Health Effects of Exposure
Inhaling smoke from burning treated wood exposes you to arsenic vapors (in older CCA wood) and copper-based fumes (in all types). The risk increases in poorly ventilated spaces or when burning large quantities. Acute arsenic inhalation can cause irritation of the airways, nausea, and skin irritation. Chronic or repeated exposure to arsenic is linked to more serious long-term health effects, including damage to the nervous system and increased cancer risk.
Even with modern, arsenic-free treatments, copper fume inhalation causes its own set of problems. Breathing copper-laden smoke can irritate the lungs and cause flu-like symptoms sometimes called “metal fume fever.” Children and pets are particularly vulnerable to both the smoke and the ash, since they’re closer to ground level and more likely to come into contact with contaminated surfaces.
What to Do If You’ve Already Burned It
If you realize mid-burn that the wood is treated, move away from the smoke immediately and get to fresh air. Open doors and windows if you’re indoors, and loosen any tight clothing. If you’re experiencing difficulty breathing, persistent coughing, or nausea, seek medical attention. Don’t let anyone else approach the fire to try to put it out if the area is still filled with smoke.
Any remaining ash should be treated with caution. Don’t scatter it in your yard or garden. Bag it separately and contact your local waste management office about hazardous waste disposal options.
How to Identify Treated Wood
Treated lumber typically has a greenish or brownish tint, though weathered pieces can lose their color and look identical to untreated wood. The most reliable indicator is an end-tag or ink stamp pressed into the wood. These stamps list the preservative type, the treatment facility, and the intended use rating. Look for abbreviations like CCA, ACQ, CA (copper azole), or “D-BLAZE” for fire-retardant treatments.
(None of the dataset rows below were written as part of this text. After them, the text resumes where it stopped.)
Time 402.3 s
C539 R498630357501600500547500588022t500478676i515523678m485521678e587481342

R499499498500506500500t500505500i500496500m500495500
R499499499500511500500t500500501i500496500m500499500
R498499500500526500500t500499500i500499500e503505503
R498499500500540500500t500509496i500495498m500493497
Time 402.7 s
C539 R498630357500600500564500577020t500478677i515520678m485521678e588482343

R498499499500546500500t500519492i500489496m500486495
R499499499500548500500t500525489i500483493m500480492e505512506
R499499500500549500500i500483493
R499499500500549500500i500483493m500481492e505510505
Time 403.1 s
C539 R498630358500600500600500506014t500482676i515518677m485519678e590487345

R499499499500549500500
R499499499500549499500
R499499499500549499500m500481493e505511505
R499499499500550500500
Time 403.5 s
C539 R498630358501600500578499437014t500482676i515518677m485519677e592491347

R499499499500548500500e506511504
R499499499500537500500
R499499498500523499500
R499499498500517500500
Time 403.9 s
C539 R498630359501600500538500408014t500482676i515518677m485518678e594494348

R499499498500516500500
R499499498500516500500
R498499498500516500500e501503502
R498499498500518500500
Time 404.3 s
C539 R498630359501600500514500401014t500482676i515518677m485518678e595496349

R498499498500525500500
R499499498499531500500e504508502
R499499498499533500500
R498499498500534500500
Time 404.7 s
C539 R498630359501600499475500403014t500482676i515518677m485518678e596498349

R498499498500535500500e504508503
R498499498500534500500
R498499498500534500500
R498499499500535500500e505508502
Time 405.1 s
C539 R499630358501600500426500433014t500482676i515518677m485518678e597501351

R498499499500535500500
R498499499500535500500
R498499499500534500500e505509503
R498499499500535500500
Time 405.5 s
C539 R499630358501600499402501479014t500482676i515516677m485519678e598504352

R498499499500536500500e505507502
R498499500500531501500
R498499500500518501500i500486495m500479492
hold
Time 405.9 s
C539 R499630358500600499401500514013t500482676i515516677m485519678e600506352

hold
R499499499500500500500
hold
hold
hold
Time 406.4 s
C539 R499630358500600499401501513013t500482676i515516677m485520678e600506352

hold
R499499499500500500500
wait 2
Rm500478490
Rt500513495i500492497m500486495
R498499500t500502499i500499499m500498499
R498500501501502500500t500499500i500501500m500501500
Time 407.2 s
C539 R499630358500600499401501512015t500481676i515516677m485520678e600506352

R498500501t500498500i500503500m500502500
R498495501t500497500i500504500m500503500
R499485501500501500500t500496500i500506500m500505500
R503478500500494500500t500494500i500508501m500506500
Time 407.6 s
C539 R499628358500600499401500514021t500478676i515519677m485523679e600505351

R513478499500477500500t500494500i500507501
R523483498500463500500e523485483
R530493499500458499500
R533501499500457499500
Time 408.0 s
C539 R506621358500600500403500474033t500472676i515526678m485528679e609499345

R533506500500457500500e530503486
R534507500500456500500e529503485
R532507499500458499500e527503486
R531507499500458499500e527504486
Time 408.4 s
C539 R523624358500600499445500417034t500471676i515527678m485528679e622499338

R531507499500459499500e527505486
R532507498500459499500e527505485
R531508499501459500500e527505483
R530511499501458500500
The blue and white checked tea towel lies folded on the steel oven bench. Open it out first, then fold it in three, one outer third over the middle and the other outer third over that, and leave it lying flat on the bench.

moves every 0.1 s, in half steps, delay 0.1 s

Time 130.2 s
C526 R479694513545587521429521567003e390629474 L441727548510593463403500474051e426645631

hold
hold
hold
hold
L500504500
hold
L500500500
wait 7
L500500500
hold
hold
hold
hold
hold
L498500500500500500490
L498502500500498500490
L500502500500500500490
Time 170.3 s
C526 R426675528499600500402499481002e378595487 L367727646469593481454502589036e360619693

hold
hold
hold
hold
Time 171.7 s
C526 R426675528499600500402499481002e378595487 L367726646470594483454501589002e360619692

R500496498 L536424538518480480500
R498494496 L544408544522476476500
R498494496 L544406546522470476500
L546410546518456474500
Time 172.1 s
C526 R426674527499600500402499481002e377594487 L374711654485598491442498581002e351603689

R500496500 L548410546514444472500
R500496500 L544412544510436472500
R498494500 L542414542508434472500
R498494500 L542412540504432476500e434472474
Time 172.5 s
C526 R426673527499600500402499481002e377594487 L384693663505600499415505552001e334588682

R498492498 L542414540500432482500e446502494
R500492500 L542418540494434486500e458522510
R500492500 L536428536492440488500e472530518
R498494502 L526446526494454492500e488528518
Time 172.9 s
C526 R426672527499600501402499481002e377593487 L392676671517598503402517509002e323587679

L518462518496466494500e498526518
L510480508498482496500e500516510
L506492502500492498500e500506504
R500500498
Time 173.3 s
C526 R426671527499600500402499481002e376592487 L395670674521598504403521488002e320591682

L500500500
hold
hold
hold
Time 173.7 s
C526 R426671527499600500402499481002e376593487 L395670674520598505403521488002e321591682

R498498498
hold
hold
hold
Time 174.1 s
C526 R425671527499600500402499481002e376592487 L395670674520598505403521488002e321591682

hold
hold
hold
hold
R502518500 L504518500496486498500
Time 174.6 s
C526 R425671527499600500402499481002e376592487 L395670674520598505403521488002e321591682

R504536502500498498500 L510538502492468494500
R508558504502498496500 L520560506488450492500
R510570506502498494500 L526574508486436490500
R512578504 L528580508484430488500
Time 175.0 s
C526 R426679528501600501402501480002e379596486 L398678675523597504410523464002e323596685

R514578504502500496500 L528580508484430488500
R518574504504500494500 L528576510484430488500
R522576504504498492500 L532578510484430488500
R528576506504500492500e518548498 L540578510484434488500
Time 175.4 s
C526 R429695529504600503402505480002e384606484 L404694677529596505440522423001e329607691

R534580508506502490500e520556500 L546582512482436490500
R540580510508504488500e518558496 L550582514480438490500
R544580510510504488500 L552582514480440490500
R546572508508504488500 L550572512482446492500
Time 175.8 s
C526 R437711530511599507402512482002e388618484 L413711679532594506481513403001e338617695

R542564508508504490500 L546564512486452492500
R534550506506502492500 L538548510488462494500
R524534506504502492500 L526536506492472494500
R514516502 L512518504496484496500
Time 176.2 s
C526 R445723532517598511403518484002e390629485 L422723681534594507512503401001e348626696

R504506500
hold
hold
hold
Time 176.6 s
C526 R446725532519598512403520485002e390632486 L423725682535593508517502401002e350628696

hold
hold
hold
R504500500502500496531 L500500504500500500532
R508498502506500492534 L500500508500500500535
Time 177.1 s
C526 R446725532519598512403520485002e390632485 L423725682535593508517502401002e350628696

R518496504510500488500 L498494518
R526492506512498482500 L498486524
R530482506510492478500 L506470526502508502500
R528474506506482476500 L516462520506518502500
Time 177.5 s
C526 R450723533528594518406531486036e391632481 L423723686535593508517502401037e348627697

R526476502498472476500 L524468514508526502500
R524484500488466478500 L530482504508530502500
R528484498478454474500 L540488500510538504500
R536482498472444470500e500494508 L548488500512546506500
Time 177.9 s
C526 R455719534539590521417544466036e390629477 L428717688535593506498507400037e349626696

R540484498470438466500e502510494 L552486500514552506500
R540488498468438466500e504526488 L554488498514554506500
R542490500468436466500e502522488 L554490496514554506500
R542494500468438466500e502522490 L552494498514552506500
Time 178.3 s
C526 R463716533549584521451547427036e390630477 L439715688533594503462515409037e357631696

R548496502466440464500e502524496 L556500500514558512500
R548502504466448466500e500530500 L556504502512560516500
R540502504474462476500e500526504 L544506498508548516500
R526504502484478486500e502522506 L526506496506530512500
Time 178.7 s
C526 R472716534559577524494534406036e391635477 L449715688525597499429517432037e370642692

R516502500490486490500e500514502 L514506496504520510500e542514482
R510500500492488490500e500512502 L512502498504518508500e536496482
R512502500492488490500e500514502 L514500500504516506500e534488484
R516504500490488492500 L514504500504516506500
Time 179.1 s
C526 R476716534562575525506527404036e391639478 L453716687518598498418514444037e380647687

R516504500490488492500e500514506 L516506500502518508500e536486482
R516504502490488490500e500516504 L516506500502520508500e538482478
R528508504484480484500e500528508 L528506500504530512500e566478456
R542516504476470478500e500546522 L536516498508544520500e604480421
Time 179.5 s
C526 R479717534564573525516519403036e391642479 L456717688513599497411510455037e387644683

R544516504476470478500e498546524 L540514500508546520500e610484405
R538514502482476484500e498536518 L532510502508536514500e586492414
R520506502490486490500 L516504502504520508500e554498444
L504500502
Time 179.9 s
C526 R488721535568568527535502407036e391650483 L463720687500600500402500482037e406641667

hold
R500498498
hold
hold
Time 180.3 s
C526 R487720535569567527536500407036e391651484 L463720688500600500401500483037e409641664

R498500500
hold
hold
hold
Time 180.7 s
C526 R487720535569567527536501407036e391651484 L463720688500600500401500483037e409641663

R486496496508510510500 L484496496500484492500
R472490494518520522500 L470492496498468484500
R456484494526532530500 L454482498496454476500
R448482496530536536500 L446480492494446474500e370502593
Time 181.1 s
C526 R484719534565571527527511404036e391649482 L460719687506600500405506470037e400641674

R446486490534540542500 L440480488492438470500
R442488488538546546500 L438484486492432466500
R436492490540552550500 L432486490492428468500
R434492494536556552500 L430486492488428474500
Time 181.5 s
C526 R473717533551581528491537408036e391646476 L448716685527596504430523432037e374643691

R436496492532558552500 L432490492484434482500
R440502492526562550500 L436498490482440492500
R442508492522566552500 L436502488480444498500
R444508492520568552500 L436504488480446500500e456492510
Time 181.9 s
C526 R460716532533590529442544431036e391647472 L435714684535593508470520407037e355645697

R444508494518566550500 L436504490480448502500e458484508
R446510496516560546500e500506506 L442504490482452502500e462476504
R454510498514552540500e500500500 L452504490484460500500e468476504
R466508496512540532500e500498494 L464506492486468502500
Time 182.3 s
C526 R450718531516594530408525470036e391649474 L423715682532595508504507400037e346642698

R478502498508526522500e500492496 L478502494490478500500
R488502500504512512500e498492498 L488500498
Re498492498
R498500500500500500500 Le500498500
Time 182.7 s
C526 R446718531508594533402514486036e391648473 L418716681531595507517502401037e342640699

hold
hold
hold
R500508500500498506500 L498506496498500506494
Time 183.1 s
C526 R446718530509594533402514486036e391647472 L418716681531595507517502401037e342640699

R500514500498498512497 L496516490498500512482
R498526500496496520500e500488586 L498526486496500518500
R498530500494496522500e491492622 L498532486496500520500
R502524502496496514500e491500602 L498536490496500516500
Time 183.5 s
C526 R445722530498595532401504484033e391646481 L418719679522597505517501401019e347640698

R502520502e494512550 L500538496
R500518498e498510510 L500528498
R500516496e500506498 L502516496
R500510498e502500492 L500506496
If you’re tearing down an old deck or fence and can’t find stamps, assume it’s treated. Wood used for ground contact, landscaping timbers, fence posts, and outdoor structures is almost always pressure-treated. When in doubt, don’t burn it.
Safe Ways to Get Rid of Treated Wood
Treated wood can go to a lined municipal solid waste landfill in most areas, though some counties have specific restrictions. Call your local solid waste office or check their website before hauling it to the dump. Some areas also accept treated wood at permitted waste incinerators, which are equipped with pollution controls that a backyard fire pit or woodstove simply doesn’t have.
CCA-treated wood can also be recycled into wood-cement composites or processed at waste-to-energy facilities designed to handle it safely. What you should never do is mix treated wood scraps into your regular firewood pile, use them in a campfire, or toss them into a wood-burning stove or fireplace. The convenience isn’t worth the exposure.